= Colorado Division of Forestry =

State agency of Colorado, United States

The Colorado Division of Forestry (DOF) was a result of the Colorado General Assembly's House Bill number 00-1460 of 2000. This Division monitors the health of all forests in Colorado, including national and private forests. DOF focuses on forest health, both grow and its maintenance; instead of the revenue generated from forest activities.

By state statute, DOF is headed by the State Forester, under the auspices from the Forestry Advisory Board, and staffed by the Colorado State Forest Service (CSFS), a program of Colorado State University.

==Mission==
The state of Colorado values healthy, resilient forest landscapes and is willing to invest state funds in the stewardship of these resources.

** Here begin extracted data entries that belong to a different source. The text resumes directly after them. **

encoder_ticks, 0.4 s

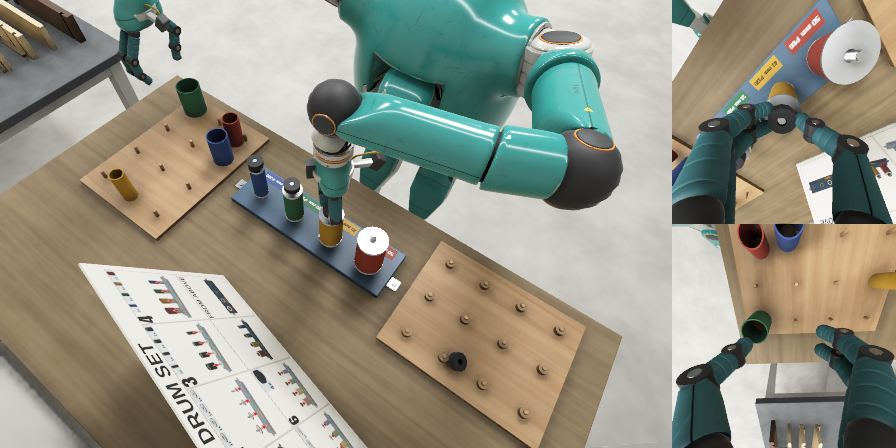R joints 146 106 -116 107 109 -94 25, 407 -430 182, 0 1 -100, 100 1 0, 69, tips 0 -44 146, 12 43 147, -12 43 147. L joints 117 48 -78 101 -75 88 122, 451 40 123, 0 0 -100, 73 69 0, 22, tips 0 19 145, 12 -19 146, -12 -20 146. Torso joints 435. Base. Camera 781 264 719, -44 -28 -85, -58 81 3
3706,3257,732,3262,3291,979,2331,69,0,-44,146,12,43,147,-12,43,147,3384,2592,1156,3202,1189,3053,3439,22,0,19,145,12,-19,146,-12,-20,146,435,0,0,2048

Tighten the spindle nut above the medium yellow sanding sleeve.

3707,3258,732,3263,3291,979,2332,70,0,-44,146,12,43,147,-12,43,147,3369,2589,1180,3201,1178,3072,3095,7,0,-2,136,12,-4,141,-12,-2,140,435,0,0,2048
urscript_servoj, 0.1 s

==Forestry Advisory Board==
The Forestry Advisory Board is made up of seven members that are appointed by Governor to represent agricultural, environmental, private landownership, and timber industry interests. This Board held its initial meeting on November 19, 2001. The Board’s agenda was discuss and review of the first annual Report on the Condition of Colorado’s Forests. This report, required by act, provided an overview of Colorado’s forested landscape, summarized existing areas and issues of concerns. It also created the beginning of a public dialogue regarding the future of the state’s forest resources.

==Colorado State Forest Service==
The mission of the Colorado State Forest Service is to achieve stewardship of Colorado's diverse forest environments for the benefit of present and future generations.